In Hawley v. Luminar Leisure Ltd the Court of Appeal held that a nightclub which subcontracted its security to another company could be deemed to be a temporary employee of that company. The employee was subject to the nightclub’s code of conduct and was supervised by the nightclub’s manager. Where a Company exercises sufficient practical control over a sub-contractor/sub-contractor’s employee the Courts may make the Company a ‘temporarily deemed employer’ for the purpose of liability.
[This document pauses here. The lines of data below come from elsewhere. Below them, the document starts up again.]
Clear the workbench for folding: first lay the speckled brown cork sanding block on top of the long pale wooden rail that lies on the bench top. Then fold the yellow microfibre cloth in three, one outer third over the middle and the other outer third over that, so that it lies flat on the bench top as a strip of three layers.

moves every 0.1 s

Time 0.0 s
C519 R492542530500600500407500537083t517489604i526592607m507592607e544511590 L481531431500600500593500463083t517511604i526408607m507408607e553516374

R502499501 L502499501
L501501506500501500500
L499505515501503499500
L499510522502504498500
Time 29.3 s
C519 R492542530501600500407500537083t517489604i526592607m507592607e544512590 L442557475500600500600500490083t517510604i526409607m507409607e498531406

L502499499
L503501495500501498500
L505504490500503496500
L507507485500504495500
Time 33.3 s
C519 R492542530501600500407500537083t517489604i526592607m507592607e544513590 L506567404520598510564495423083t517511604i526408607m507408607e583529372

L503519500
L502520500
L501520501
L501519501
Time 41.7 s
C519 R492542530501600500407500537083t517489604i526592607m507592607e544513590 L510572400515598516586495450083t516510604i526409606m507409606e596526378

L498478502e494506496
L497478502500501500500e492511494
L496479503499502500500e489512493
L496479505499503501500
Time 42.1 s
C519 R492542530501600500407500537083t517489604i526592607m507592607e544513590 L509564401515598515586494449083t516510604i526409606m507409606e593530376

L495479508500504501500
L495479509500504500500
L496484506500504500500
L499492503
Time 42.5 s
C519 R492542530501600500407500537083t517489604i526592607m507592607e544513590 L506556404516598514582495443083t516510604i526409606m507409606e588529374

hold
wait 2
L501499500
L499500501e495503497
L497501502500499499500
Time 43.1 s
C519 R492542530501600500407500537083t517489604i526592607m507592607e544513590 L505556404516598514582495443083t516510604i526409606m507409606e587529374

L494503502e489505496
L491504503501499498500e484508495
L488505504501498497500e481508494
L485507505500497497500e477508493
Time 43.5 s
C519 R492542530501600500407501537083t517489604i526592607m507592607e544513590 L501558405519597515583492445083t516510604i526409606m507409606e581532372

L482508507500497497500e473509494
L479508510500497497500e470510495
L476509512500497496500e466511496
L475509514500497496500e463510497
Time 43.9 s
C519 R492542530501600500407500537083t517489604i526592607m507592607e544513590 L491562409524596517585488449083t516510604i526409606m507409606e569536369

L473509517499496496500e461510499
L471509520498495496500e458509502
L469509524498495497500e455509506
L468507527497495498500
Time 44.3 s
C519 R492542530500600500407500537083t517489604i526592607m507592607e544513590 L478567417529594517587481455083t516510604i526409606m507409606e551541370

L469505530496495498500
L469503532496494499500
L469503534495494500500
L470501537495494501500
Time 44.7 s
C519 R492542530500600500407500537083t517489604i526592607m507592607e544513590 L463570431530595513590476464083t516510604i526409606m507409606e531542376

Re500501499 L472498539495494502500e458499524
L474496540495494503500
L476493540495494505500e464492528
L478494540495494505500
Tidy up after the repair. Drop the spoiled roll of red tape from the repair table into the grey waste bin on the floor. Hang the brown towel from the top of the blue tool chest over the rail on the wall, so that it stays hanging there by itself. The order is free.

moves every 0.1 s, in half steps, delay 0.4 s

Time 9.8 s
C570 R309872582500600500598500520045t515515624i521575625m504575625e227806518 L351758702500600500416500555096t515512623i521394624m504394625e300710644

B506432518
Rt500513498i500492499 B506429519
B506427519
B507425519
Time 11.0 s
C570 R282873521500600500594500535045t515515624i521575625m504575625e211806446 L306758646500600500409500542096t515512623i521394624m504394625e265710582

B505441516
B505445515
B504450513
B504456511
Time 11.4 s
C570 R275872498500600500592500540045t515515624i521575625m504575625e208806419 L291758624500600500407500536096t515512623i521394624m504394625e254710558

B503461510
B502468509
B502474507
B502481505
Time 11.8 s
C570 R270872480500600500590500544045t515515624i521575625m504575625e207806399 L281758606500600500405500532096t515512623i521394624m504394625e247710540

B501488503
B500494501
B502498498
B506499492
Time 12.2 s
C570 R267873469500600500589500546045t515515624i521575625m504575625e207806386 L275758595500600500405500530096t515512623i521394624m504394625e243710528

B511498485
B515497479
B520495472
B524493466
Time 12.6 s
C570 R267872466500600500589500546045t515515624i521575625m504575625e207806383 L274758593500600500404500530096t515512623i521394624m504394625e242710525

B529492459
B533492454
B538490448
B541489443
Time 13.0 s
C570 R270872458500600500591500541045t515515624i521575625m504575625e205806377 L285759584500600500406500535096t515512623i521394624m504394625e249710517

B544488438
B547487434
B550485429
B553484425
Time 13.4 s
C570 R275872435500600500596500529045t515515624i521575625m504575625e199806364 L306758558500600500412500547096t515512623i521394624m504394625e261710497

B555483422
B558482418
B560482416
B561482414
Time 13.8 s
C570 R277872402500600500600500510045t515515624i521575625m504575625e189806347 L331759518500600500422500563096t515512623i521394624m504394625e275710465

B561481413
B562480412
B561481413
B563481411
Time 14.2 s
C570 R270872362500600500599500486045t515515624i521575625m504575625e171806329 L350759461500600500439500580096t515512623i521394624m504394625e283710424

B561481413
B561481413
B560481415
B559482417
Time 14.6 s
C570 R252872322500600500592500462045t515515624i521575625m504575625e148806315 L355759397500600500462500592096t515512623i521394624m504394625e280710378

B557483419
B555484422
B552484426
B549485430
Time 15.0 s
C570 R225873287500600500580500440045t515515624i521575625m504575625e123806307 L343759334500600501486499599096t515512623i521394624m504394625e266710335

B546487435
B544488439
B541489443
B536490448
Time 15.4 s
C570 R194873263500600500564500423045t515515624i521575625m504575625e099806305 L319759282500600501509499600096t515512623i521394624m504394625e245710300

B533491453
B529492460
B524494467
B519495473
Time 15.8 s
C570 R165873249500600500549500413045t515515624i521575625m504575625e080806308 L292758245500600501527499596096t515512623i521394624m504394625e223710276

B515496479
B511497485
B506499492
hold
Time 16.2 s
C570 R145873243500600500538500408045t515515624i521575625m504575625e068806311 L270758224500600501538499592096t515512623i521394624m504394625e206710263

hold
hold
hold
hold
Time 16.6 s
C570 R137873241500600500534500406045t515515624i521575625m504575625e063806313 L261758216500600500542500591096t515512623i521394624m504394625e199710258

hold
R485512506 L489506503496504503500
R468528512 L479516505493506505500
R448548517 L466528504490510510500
Important factors taken into account are whether the person was subject to the Company’s code of conduct, where they work and how the work has to be done.

5.  Sex Discrimination

Companies that pay staff relating to service may have to scrap schemes after a landmark ruling that they might discriminate against women due to time off having children.  Christine Wilson, an inspector with the Health and Safety Executive, claimed her employer’s pay agreement was unfair because it linked pay to length of service for upto 10 years, resulting in three male collegues in the same role were paid more than Mrs Wilson. The Equality and Human Rights Commission intervened the case arguing that linking salaries to length of service disadvantages women who take time out to have a family and so do not have the same discontinuous length of service as men.

On average men working full time are paid 12.8% more than women though the gap has narrowed from 17.4% a decade ago.